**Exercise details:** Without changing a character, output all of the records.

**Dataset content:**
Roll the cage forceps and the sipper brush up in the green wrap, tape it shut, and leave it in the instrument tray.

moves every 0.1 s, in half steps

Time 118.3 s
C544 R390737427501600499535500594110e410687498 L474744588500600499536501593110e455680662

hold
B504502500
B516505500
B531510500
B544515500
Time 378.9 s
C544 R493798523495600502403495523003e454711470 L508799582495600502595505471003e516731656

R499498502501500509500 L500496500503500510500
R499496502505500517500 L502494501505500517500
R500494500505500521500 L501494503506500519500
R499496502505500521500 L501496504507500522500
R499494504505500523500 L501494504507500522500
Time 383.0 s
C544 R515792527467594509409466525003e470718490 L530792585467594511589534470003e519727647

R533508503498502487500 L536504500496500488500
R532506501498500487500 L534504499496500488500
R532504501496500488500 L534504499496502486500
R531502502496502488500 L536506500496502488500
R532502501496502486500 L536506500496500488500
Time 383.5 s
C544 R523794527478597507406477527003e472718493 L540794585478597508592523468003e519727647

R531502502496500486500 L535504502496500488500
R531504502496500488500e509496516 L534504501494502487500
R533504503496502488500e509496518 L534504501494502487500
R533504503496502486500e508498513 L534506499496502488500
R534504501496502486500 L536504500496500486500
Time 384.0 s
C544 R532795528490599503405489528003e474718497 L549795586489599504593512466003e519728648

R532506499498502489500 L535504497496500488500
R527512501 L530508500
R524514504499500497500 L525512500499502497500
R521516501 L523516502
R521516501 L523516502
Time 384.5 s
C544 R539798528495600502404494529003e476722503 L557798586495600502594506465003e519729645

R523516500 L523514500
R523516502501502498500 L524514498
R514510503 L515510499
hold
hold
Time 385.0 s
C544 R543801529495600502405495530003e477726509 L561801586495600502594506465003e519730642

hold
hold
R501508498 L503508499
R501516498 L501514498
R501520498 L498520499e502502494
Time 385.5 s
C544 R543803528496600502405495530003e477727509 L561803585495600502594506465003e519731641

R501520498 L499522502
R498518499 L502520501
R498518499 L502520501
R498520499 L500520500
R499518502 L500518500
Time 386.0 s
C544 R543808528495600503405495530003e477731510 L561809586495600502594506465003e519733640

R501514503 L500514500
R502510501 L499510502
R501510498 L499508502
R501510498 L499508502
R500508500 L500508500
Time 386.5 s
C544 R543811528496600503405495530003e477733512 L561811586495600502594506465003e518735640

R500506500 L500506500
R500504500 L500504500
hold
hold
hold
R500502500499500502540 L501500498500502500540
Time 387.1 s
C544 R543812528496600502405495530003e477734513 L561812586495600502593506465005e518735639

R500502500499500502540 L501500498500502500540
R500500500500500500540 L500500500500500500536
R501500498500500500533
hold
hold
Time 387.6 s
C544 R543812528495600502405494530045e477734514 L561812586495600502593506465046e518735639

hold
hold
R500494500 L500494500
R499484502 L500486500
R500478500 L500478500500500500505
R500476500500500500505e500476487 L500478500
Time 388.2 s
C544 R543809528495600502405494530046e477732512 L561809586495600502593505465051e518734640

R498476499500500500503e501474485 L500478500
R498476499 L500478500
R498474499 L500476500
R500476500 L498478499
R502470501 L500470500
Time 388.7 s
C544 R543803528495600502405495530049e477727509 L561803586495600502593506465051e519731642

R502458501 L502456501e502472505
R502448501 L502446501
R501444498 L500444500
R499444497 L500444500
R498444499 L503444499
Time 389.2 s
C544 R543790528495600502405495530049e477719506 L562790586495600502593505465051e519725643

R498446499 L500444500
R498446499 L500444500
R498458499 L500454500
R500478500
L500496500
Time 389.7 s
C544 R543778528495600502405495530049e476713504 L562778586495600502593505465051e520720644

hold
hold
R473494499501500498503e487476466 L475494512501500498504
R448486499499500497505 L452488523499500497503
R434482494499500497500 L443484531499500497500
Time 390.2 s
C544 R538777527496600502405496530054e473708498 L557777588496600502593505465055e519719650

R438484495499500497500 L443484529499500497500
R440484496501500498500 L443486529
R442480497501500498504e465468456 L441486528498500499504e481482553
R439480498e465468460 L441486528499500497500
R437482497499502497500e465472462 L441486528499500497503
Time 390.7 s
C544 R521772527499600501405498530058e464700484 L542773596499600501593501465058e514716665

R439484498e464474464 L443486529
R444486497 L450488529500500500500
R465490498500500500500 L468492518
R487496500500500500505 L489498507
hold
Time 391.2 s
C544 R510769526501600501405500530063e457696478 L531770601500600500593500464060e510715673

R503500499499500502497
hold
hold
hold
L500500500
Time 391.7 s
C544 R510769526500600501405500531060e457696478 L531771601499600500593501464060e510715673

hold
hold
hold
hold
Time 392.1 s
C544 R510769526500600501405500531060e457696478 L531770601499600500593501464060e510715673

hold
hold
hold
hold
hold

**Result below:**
Roll the cage forceps and the sipper brush up in the green wrap, tape it shut, and leave it in the instrument tray.

moves every 0.1 s, in half steps

Time 118.3 s
C544 R390737427501600499535500594110e410687498 L474744588500600499536501593110e455680662

hold
B504502500
B516505500
B531510500
B544515500
Time 378.9 s
C544 R493798523495600502403495523003e454711470 L508799582495600502595505471003e516731656

R499498502501500509500 L500496500503500510500
R499496502505500517500 L502494501505500517500
R500494500505500521500 L501494503506500519500
R499496502505500521500 L501496504507500522500
R499494504505500523500 L501494504507500522500
Time 383.0 s
C544 R515792527467594509409466525003e470718490 L530792585467594511589534470003e519727647

R533508503498502487500 L536504500496500488500
R532506501498500487500 L534504499496500488500
R532504501496500488500 L534504499496502486500
R531502502496502488500 L536506500496502488500
R532502501496502486500 L536506500496500488500
Time 383.5 s
C544 R523794527478597507406477527003e472718493 L540794585478597508592523468003e519727647

R531502502496500486500 L535504502496500488500
R531504502496500488500e509496516 L534504501494502487500
R533504503496502488500e509496518 L534504501494502487500
R533504503496502486500e508498513 L534506499496502488500
R534504501496502486500 L536504500496500486500
Time 384.0 s
C544 R532795528490599503405489528003e474718497 L549795586489599504593512466003e519728648

R532506499498502489500 L535504497496500488500
R527512501 L530508500
R524514504499500497500 L525512500499502497500
R521516501 L523516502
R521516501 L523516502
Time 384.5 s
C544 R539798528495600502404494529003e476722503 L557798586495600502594506465003e519729645

R523516500 L523514500
R523516502501502498500 L524514498
R514510503 L515510499
hold
hold
Time 385.0 s
C544 R543801529495600502405495530003e477726509 L561801586495600502594506465003e519730642

hold
hold
R501508498 L503508499
R501516498 L501514498
R501520498 L498520499e502502494
Time 385.5 s
C544 R543803528496600502405495530003e477727509 L561803585495600502594506465003e519731641

R501520498 L499522502
R498518499 L502520501
R498518499 L502520501
R498520499 L500520500
R499518502 L500518500
Time 386.0 s
C544 R543808528495600503405495530003e477731510 L561809586495600502594506465003e519733640

R501514503 L500514500
R502510501 L499510502
R501510498 L499508502
R501510498 L499508502
R500508500 L500508500
Time 386.5 s
C544 R543811528496600503405495530003e477733512 L561811586495600502594506465003e518735640

R500506500 L500506500
R500504500 L500504500
hold
hold
hold
R500502500499500502540 L501500498500502500540
Time 387.1 s
C544 R543812528496600502405495530003e477734513 L561812586495600502593506465005e518735639

R500502500499500502540 L501500498500502500540
R500500500500500500540 L500500500500500500536
R501500498500500500533
hold
hold
Time 387.6 s
C544 R543812528495600502405494530045e477734514 L561812586495600502593506465046e518735639

hold
hold
R500494500 L500494500
R499484502 L500486500
R500478500 L500478500500500500505
R500476500500500500505e500476487 L500478500
Time 388.2 s
C544 R543809528495600502405494530046e477732512 L561809586495600502593505465051e518734640

R498476499500500500503e501474485 L500478500
R498476499 L500478500
R498474499 L500476500
R500476500 L498478499
R502470501 L500470500
Time 388.7 s
C544 R543803528495600502405495530049e477727509 L561803586495600502593506465051e519731642

R502458501 L502456501e502472505
R502448501 L502446501
R501444498 L500444500
R499444497 L500444500
R498444499 L503444499
Time 389.2 s
C544 R543790528495600502405495530049e477719506 L562790586495600502593505465051e519725643

R498446499 L500444500
R498446499 L500444500
R498458499 L500454500
R500478500
L500496500
Time 389.7 s
C544 R543778528495600502405495530049e476713504 L562778586495600502593505465051e520720644

hold
hold
R473494499501500498503e487476466 L475494512501500498504
R448486499499500497505 L452488523499500497503
R434482494499500497500 L443484531499500497500
Time 390.2 s
C544 R538777527496600502405496530054e473708498 L557777588496600502593505465055e519719650

R438484495499500497500 L443484529499500497500
R440484496501500498500 L443486529
R442480497501500498504e465468456 L441486528498500499504e481482553
R439480498e465468460 L441486528499500497500
R437482497499502497500e465472462 L441486528499500497503
Time 390.7 s
C544 R521772527499600501405498530058e464700484 L542773596499600501593501465058e514716665

R439484498e464474464 L443486529
R444486497 L450488529500500500500
R465490498500500500500 L468492518
R487496500500500500505 L489498507
hold
Time 391.2 s
C544 R510769526501600501405500530063e457696478 L531770601500600500593500464060e510715673

R503500499499500502497
hold
hold
hold
L500500500
Time 391.7 s
C544 R510769526500600501405500531060e457696478 L531771601499600500593501464060e510715673

hold
hold
hold
hold
Time 392.1 s
C544 R510769526500600501405500531060e457696478 L531770601499600500593501464060e510715673

hold
hold
hold
hold
hold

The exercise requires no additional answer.